SCR Veterans Reflect on Life in the Footlights
South Coast Repertory means many things to the artists and craftsmen who have worked there over the years. Many, asked recently to cite its most striking asset, mentioned the company’s ability to offer steady employment in the often volatile world of theater. Here are further remarks from some of SCR’s founding members:
Actor Hal Landon Jr., 47, of Long Beach, on occupational hazards:
“(In 1969) I was playing a character called Blick in ‘The Time of Your Life’ who was the big villain in the show. (Because the dressing room was so small,) I used to make up at home, and then get to the theater about the time the show went up. The makeup wasn’t that overdone, but it did make me look a little more severe and villainous. One night I was leaving my house in Corona del Mar on my way to the theater. I hadn’t gone more than a block, when all of a sudden there were these sirens and all of these police cars came up, and it was ‘Up against the wall, hands up,’ shotgun in my back, the whole works . . . .”
“(The police were skeptical of his story that he was an actor on his way to a performance but) luckily there was a cop there who had pulled me over that week for a busted tail light, and he remembered me. He told me, ‘You look like a dead ringer’ for some guy who had escaped that night from the Orange County Jail. . . .”
The next time around, Landon took precautions:
“I played the good guy, Joe, that time.”
Landon on one of the ways that SCR and directors David Emmes and Martin Benson have changed:
“There was a period of time back in the early 1970s when (running SCR) was a more democratic process. David and Martin were the artistic directors, but there were three or four of us who were assistant directors. And frankly, it was a mess. Guys rambling on, and so many different opinions floating around, that we never really got much done.

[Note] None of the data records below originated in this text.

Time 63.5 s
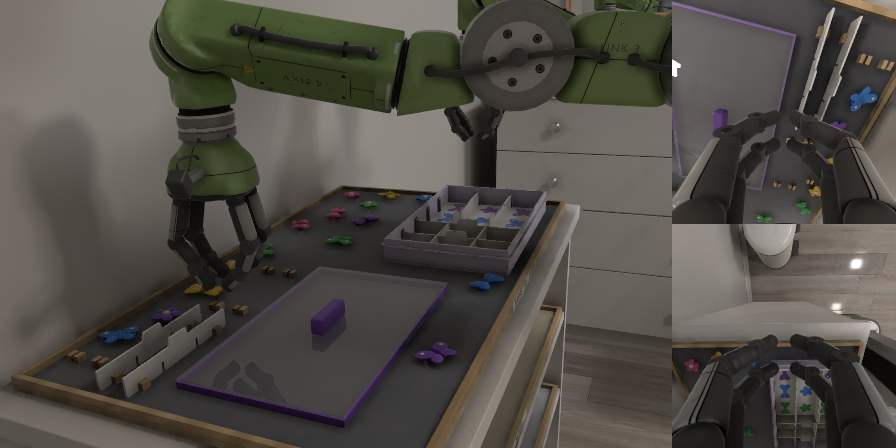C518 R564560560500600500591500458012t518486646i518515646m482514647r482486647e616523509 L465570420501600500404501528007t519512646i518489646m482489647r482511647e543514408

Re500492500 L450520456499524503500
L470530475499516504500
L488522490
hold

Martin and David decided to take in into their own hands, and they were probably right. . . .”
Actor Don Took, 49, of Newport Beach, asked to pinpoint the worst part of belonging to Orange County’s premier nonprofit arts organization:
“Having to go to fund-raisers. They used to send us out to guild meetings to perform scenes in people’s living rooms. At least we don’t have to do that anymore. . . .”
Took on how backstage life at the theater has changed:
“We used to dress in the mixed dressing rooms, you know, boys and girls together. It was raw . . . I used to be able to tell you who was sleeping with whom, but it’s all changed. No one is sleeping with anyone anymore. It’s the age of AIDS, and everybody’s married and settled down. It’s boring.”

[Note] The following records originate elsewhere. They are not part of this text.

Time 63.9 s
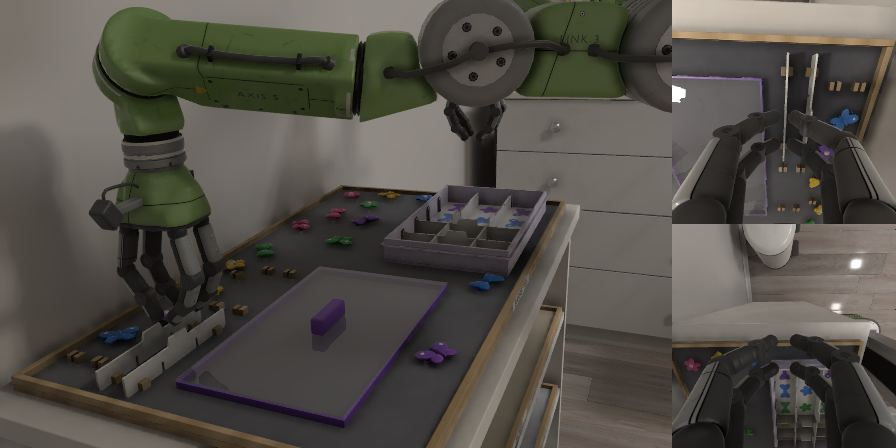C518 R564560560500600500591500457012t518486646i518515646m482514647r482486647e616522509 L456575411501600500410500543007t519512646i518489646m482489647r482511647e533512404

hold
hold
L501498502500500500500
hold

Why Took enjoys the actor’s life in Orange County:
“I enjoy being a big fish in a little pond. I highly recommend that to everybody. . . . I’ve been acting here for these 25 years, and it’s not at all strange for someone to come up to me as I’m leaning over the frozen-food counter, and say, ‘I just want to say how much I’ve enjoyed you over the past 25 years.’ ”
Martha McFarland, 44, of Costa Mesa, who started with SCR as an actress and now works as its casting director, though she still acts with the troupe on occasion:
“The only down side is that if I had chosen another path, I might have made a little more money. I see friends who have made movies and TV series, and I wonder what that would have been like. I could have owned a house. . . .”
Actor Art Koustik, 52, of Tustin, on the triumphs of SCR’s 25th anniversary year:
“The Tony award was just a mind blower. Twenty-five years ago, we were a bunch of kids out of college, just starting a theater, and now we’re a multimillion-dollar operation, our bosses are out there on national television. . . . Not many people in this life can say that they’ve had a dream come true like this.”